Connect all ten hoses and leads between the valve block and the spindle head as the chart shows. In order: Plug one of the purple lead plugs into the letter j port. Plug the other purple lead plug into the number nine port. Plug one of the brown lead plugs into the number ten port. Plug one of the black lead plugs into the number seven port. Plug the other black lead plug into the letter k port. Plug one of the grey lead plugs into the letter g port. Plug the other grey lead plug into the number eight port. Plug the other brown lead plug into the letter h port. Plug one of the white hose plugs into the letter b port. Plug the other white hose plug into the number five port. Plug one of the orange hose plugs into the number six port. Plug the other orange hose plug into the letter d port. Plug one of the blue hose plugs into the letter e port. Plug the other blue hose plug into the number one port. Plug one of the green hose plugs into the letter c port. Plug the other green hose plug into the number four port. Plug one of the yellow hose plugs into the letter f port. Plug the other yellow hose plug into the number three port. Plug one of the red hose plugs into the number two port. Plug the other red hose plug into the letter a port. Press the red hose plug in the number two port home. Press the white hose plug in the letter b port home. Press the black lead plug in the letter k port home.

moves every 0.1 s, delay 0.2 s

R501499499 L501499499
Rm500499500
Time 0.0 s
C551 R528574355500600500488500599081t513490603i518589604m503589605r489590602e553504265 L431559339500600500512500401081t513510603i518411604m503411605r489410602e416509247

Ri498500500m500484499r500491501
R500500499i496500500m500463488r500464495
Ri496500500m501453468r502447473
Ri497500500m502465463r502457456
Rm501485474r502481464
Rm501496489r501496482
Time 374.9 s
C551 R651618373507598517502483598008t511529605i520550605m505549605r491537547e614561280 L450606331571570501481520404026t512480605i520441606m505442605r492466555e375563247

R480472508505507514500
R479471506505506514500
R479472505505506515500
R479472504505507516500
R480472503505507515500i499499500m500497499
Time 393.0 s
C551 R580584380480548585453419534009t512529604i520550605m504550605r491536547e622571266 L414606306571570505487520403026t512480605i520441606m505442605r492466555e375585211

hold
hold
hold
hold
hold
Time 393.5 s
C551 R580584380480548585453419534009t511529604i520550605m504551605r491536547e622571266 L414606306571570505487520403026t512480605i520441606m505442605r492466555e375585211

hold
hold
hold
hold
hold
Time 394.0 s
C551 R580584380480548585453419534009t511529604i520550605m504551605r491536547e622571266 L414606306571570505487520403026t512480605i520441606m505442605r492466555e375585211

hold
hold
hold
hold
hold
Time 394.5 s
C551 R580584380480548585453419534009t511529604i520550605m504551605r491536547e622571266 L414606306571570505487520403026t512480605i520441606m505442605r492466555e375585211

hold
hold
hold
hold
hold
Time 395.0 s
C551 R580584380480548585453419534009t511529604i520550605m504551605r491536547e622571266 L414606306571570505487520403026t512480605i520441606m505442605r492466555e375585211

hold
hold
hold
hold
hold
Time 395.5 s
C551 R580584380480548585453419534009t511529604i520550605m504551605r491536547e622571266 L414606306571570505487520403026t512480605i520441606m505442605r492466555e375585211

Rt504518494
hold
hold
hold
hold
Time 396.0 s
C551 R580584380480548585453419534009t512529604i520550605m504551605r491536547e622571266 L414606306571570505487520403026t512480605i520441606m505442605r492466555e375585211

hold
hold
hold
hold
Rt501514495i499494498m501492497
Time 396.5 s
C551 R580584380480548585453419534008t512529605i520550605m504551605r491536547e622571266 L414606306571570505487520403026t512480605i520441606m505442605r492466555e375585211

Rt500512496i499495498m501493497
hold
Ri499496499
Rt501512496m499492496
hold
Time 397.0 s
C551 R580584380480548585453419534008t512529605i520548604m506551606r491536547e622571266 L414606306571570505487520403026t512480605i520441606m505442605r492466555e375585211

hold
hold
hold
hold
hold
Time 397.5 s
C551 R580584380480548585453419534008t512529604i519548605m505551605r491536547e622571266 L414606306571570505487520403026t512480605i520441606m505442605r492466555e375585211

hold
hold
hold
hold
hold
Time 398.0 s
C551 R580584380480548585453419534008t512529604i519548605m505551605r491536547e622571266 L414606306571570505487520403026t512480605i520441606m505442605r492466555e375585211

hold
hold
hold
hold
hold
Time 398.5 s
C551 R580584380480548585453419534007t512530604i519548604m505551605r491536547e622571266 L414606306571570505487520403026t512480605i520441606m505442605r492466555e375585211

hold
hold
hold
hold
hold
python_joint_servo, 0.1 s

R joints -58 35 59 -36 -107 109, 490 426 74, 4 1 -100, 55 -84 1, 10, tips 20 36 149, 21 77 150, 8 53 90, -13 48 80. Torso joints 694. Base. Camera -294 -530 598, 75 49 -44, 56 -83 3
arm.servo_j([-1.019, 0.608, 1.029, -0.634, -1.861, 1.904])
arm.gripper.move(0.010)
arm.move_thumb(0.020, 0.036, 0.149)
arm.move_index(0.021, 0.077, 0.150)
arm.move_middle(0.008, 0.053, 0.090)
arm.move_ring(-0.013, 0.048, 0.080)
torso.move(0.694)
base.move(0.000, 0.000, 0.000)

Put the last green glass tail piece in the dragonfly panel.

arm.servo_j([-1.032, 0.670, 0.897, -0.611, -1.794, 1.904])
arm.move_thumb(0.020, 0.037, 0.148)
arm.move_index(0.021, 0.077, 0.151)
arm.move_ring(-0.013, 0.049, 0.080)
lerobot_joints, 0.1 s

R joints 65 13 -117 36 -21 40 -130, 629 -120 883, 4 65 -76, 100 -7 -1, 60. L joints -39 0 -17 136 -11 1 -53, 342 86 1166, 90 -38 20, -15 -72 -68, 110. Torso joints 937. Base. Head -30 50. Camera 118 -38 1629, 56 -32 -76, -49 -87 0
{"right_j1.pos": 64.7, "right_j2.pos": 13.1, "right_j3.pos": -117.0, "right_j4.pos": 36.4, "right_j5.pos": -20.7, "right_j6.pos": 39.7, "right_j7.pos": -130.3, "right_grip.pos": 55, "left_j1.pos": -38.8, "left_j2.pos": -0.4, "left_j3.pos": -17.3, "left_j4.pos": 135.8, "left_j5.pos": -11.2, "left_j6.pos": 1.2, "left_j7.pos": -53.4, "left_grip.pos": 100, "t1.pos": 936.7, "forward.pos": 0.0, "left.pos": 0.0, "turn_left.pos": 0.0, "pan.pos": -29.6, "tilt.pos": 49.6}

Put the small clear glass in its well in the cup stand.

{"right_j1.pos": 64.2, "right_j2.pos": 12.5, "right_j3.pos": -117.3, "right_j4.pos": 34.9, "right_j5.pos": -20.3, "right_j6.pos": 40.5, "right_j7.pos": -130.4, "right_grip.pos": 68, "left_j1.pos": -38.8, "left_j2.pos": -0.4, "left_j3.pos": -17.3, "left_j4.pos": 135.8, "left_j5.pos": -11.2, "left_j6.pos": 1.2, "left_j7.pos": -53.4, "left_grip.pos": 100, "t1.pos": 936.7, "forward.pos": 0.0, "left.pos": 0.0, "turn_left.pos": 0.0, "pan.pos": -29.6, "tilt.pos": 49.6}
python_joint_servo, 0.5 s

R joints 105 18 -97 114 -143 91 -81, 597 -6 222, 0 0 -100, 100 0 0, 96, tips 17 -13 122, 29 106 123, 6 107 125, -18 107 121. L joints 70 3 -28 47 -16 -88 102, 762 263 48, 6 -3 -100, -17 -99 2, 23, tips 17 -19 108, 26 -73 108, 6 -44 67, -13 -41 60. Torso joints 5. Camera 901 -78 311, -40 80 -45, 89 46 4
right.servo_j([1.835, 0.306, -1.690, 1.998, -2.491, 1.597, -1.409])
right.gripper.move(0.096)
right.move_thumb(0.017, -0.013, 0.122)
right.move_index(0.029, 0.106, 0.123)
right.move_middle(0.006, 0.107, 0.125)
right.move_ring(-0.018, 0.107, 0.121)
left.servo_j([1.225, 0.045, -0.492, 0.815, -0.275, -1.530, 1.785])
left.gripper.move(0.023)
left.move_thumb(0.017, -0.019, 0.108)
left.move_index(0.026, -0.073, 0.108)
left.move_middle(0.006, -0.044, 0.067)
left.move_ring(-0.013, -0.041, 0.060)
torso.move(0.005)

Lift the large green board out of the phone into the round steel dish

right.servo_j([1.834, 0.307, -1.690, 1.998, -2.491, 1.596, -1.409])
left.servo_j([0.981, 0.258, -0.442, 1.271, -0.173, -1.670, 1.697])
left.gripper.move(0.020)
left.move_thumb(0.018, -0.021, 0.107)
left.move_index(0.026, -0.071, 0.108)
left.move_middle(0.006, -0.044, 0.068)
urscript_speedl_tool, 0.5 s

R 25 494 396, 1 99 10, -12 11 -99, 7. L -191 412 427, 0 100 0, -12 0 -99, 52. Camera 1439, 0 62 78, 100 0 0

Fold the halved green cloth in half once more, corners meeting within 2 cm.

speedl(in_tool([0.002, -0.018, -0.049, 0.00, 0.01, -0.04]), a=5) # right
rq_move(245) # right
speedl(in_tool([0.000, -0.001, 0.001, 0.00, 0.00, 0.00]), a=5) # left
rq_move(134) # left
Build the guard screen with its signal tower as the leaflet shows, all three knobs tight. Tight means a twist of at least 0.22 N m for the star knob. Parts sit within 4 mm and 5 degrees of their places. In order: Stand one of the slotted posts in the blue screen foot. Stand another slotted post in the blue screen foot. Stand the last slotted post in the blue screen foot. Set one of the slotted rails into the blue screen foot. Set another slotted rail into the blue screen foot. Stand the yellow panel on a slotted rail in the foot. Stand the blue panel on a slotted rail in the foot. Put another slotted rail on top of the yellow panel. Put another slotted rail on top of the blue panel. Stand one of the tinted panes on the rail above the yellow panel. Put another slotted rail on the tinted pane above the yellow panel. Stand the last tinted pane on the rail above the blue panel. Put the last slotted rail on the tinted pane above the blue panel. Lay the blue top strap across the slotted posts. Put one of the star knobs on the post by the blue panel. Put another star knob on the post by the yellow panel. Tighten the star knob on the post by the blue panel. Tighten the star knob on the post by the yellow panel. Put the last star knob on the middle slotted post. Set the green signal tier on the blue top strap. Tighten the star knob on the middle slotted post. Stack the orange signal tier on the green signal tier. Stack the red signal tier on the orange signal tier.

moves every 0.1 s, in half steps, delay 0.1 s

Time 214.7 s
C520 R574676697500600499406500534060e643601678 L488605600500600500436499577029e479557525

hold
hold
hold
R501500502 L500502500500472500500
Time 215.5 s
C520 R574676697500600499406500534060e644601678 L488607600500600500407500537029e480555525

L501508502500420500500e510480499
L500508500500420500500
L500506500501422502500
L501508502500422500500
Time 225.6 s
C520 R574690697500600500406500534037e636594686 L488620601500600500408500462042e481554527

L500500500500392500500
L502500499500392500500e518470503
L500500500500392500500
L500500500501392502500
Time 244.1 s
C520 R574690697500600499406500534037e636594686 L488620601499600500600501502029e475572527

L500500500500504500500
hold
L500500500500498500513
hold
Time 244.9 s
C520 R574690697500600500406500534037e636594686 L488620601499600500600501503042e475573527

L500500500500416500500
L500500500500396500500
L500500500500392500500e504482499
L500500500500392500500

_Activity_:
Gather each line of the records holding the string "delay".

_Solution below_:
moves every 0.1 s, delay 0.2 s
moves every 0.1 s, in half steps, delay 0.1 s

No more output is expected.